The logistic regression models are trained using the scikit-learn (Pedregosa et al. 2011) Python library. As this research took place over a period of several years, we initially built and trained our RNN models using a combination of Keras (Chollet et al. 2015) and Theano (Theano Development Team 2016); however, we switched to PyTorch (Paszke et al. 2019) for the latter portion of this work. To test out different combinations of hyperparameters for the RNN models, we use an iterative approach, in which the results from previous training runs are used to inform the choices of hyperparameters for subsequent runs. Due to the relatively long training time, as well as the large number of hyperparameters, we use this manual process for tuning the hyperparameters instead of more traditional techniques, such as grid search. On the validation set, we experiment with models using anywhere from one to six hidden layers, and we vary the sizes of the hidden layers from as little as a few hundred units, up to a few thousand. For our hidden unit activation functions we exclusively use rectified linear units (ReLU), and for all our models (both logistic regression and RNN) we use cross-entropy loss.

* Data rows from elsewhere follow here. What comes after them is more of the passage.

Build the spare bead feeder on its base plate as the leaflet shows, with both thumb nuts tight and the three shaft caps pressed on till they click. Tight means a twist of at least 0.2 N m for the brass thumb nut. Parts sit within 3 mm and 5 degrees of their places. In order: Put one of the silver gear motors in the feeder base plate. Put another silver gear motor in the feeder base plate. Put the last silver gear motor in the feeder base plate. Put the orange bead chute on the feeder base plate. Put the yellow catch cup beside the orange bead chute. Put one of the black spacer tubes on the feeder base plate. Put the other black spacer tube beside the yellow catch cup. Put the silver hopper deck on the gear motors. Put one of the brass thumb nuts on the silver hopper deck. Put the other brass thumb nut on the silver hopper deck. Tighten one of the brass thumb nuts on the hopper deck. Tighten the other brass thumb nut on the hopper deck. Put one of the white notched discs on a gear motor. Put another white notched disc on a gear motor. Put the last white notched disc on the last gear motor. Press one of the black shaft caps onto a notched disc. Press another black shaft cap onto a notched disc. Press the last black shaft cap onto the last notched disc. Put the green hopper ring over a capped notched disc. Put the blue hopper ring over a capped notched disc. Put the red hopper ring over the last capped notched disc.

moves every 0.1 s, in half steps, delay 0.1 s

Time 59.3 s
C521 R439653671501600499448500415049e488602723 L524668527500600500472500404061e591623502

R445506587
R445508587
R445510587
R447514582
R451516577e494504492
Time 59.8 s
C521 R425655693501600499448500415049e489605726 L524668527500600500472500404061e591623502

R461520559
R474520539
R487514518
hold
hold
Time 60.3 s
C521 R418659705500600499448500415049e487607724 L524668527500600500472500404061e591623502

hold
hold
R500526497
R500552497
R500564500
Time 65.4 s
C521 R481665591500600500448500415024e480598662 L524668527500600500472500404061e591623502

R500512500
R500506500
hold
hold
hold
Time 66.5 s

For each classifier architecture, the best results from the performance on the validation set are shown in Table 2, where the accuracy, Matthews correlation coefficient, and log loss are reported for two different points in the assessment; we show the results after question 15, which gives an idea of the performance roughly halfway through the assessment, and after question 25, which highlights the performance near the end of the assessment. The Matthews correlation coefficient, introduced in Matthews (1975) and extended to the multiclass case in Gorodkin (2004), is a statistic for measuring the quality of a classifier. It performs well with unbalanced data (Boughorbel et al. 2017) and has been suggested as being more informative in comparison to other measures such as the accuracy and F1 score (Chicco 2017; Powers 2011). To apply the Matthews correlation coefficient, we use the class with the highest probability estimate as the predicted class label, which is then compared to the true class label (in the case of binary class labels, Matthews correlation coefficient is actually equivalent to the phi coefficient). Also, as a point of comparison for the classifiers, the “ALEKS” row reports the accuracy and Matthews correlation coefficient if we were to use the student’s current course placement (i.e., Cn) as defined by the in-state items at that time (after either question 15 or 25).

Table 2 Comparison of different classifier models and architectures. Results shown are from the best performing models, as measured by the predictions applied to the validation set

While all of the classifier models perform relatively well, the RNN models show small, but consistent, gains over the logistic regression models. Additionally, while the assessment-centered model performs better than the student-centered model in all cases, the best results are from the combined model. Also of note is that the LSTM models seem to perform slightly better with both the student-centered and assessment-centered features; however, the strongest overall performance comes from the combined features using GRU hidden units. In the latter case, the GRU models might be less prone to overfitting due to their having fewer parameters than the LSTM models. Finally, the performance of the ALEKS assessment, while comparable to the other models at question 25, is notably worse at question 15.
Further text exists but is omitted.